PSA Density: A Better Predictor of Prostate Cancer Risk?

Gerald Chodak, MD


August 01, 2017

Hello. I am Dr Gerald Chodak from Medscape. Today I want to talk about the role of prostate-specific antigen (PSA) density for improving detection of prostate cancer compared with PSA alone.

Jue and coworkers[1] reported on nearly 1300 men who were part of a prospective trial evaluating the 4Kscore. They estimated PSA density by performing a standard PSA test, performing an ultrasound, and then using the ellipsoid method for evaluating prostate volume. They divided the patients into three groups based on PSA [level]: < 4 ng/mL, 4-10 ng/mL, and > 10 ng/mL.

For men whose PSA [level] was < 4 ng/mL, density was not a very effective way of improving detection of the disease. However, for men with higher PSA values, they did find a better area under the curve (AUC) when density was compared with the standard PSA method. The problem was, it did not make much of an improvement. For example, when using PSA density of 0.05 ng/mL/cc, they found that 4% of significant cancers and 8% of the total number of cancers could be missed, while sparing about 15% of men from undergoing a prostate biopsy. The standard PSA density of 0.15 ng/mL/cc missed far too many cancers to be considered worthwhile.

They did find slightly better results if men had had a previously negative biopsy. There, the difference in the AUC between PSA alone and PSA density was the greatest. Whether it is good enough remains to be seen.

Ultimately, what we have here is a tradeoff. Is it worth doing the PSA density to decide whether a biopsy is needed to spare just 15% from having a biopsy while missing some 4%-8% of the cancers? That will be an ongoing discussion between the patient and the doctor.
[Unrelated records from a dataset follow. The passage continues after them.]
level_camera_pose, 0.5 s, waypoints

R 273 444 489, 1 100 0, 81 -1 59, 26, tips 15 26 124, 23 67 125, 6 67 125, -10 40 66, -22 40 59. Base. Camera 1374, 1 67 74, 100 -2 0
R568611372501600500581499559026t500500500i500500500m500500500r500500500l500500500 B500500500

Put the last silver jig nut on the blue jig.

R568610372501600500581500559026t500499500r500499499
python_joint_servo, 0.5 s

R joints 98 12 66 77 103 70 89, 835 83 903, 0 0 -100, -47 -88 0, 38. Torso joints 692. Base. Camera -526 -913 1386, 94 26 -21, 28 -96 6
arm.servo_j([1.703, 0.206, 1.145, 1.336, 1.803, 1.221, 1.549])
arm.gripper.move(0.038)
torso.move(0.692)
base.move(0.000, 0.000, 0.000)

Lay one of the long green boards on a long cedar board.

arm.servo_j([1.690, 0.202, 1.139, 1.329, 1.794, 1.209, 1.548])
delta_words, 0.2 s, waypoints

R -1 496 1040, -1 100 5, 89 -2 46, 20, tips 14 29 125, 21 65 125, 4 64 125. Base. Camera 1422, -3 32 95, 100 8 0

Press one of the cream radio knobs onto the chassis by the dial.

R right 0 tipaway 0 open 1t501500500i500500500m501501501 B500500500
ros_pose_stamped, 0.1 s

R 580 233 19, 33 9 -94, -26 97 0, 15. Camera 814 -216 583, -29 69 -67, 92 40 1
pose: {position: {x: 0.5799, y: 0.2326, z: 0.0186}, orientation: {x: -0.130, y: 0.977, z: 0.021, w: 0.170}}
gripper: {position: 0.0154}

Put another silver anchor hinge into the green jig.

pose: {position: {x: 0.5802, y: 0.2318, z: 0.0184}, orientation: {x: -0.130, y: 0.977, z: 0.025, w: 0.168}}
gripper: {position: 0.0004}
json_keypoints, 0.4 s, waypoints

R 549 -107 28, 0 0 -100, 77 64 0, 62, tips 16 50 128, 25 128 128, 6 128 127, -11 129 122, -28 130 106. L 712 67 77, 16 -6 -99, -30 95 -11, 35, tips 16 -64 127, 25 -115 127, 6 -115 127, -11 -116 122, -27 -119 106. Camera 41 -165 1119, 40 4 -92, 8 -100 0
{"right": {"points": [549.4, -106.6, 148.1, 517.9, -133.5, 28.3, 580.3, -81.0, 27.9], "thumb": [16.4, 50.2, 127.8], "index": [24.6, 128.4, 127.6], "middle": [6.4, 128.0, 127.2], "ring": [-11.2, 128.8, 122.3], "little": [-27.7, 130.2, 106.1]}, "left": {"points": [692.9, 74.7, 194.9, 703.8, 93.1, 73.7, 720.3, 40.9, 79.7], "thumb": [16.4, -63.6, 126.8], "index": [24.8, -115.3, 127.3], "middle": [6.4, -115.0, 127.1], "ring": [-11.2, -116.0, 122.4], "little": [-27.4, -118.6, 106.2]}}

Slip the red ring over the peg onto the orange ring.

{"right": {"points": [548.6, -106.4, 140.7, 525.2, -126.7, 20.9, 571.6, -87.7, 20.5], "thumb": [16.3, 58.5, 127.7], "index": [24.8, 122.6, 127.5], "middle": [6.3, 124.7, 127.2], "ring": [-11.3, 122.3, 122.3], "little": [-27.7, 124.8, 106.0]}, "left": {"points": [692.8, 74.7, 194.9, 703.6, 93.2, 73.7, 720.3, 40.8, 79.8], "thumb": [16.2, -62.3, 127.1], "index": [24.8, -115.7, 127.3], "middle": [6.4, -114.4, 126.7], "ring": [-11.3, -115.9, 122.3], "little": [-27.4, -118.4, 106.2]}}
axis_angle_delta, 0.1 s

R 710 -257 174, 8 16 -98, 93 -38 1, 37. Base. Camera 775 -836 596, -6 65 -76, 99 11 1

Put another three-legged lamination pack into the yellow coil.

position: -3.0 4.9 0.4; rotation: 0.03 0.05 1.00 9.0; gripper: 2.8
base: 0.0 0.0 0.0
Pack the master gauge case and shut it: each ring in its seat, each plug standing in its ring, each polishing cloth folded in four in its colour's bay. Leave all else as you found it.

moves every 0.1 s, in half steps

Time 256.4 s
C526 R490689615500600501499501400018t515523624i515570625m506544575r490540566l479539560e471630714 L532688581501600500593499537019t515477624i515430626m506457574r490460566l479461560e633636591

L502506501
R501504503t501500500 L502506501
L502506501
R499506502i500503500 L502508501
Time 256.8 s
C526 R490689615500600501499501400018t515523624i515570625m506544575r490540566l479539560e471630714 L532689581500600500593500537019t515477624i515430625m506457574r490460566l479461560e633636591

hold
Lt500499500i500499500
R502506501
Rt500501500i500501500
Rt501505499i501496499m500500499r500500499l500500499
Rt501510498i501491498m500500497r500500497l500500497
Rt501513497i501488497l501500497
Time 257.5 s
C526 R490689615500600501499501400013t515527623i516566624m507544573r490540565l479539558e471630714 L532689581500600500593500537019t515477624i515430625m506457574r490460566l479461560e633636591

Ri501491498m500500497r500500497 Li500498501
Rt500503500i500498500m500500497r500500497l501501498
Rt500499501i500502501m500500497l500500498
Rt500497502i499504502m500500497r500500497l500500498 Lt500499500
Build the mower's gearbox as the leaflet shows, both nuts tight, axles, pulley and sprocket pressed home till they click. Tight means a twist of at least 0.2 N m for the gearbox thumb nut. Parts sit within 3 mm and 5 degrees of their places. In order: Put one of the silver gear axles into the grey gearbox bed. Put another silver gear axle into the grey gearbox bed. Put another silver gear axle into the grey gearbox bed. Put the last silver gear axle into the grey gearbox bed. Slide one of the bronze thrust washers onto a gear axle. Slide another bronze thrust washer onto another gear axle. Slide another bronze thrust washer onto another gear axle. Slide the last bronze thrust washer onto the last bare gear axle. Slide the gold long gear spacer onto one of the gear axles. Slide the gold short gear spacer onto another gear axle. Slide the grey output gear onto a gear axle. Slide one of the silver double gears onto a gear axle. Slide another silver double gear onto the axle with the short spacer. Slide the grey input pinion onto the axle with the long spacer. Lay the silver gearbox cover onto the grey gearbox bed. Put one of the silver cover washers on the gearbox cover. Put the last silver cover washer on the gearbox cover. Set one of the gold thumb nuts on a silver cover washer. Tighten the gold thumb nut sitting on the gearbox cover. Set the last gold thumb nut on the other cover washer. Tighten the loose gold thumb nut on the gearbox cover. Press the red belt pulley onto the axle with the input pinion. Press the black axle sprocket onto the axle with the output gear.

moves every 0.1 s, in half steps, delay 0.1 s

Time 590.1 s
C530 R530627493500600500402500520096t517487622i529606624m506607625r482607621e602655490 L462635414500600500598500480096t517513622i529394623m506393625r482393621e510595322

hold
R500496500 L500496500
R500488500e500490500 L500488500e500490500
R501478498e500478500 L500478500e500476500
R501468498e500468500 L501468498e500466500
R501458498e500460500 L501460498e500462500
For now, the bottom line is that in some cases, PSA density might be more useful than PSA alone. I do not think that the tradeoff of improvement in number of men saved from having a biopsy justifies missing 4%-8% of the cancers.

Time will tell. We will have to wait for other studies to further evaluate this. In the past, PSA density was not found to be very useful.[2] Here, the authors are saying [that] if you use a lower density value of 0.05 ng/mL/cc, you can get better results. The question is, are they good enough?

I look forward to your comments. Thank you.